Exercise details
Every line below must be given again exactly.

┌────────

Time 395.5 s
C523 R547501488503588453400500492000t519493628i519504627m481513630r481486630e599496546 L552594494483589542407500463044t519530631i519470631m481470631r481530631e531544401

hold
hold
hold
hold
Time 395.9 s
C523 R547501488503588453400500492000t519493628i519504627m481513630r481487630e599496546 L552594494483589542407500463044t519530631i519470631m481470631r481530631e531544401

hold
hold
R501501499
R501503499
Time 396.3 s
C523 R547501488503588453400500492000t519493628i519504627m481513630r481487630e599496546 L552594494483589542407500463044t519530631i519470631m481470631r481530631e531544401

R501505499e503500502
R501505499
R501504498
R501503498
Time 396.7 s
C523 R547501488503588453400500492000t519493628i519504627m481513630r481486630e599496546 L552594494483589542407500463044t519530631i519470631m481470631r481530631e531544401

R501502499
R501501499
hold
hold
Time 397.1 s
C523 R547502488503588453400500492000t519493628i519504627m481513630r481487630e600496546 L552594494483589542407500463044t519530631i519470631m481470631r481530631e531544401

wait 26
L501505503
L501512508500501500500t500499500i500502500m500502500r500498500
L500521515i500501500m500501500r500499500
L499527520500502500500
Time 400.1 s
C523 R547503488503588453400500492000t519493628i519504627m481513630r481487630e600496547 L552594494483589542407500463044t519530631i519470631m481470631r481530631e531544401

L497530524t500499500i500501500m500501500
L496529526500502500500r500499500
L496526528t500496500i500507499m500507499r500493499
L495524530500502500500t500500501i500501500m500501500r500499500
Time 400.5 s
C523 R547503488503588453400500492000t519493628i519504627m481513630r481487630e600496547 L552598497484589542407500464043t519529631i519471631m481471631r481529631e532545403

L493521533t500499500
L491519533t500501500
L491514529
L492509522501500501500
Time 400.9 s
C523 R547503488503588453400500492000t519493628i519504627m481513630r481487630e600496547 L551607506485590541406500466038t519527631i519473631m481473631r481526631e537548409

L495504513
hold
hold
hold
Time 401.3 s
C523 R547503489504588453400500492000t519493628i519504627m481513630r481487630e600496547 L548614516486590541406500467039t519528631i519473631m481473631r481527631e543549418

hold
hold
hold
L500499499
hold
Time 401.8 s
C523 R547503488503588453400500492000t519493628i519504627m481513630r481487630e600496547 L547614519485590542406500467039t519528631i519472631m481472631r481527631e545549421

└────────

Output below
Time 395.5 s
C523 R547501488503588453400500492000t519493628i519504627m481513630r481486630e599496546 L552594494483589542407500463044t519530631i519470631m481470631r481530631e531544401

hold
hold
hold
hold
Time 395.9 s
C523 R547501488503588453400500492000t519493628i519504627m481513630r481487630e599496546 L552594494483589542407500463044t519530631i519470631m481470631r481530631e531544401

hold
hold
R501501499
R501503499
Time 396.3 s
C523 R547501488503588453400500492000t519493628i519504627m481513630r481487630e599496546 L552594494483589542407500463044t519530631i519470631m481470631r481530631e531544401

R501505499e503500502
R501505499
R501504498
R501503498
Time 396.7 s
C523 R547501488503588453400500492000t519493628i519504627m481513630r481486630e599496546 L552594494483589542407500463044t519530631i519470631m481470631r481530631e531544401

R501502499
R501501499
hold
hold
Time 397.1 s
C523 R547502488503588453400500492000t519493628i519504627m481513630r481487630e600496546 L552594494483589542407500463044t519530631i519470631m481470631r481530631e531544401

wait 26
L501505503
L501512508500501500500t500499500i500502500m500502500r500498500
L500521515i500501500m500501500r500499500
L499527520500502500500
Time 400.1 s
C523 R547503488503588453400500492000t519493628i519504627m481513630r481487630e600496547 L552594494483589542407500463044t519530631i519470631m481470631r481530631e531544401

L497530524t500499500i500501500m500501500
L496529526500502500500r500499500
L496526528t500496500i500507499m500507499r500493499
L495524530500502500500t500500501i500501500m500501500r500499500
Time 400.5 s
C523 R547503488503588453400500492000t519493628i519504627m481513630r481487630e600496547 L552598497484589542407500464043t519529631i519471631m481471631r481529631e532545403

L493521533t500499500
L491519533t500501500
L491514529
L492509522501500501500
Time 400.9 s
C523 R547503488503588453400500492000t519493628i519504627m481513630r481487630e600496547 L551607506485590541406500466038t519527631i519473631m481473631r481526631e537548409

L495504513
hold
hold
hold
Time 401.3 s
C523 R547503489504588453400500492000t519493628i519504627m481513630r481487630e600496547 L548614516486590541406500467039t519528631i519473631m481473631r481527631e543549418

hold
hold
hold
L500499499
hold
Time 401.8 s
C523 R547503488503588453400500492000t519493628i519504627m481513630r481487630e600496547 L547614519485590542406500467039t519528631i519472631m481472631r481527631e545549421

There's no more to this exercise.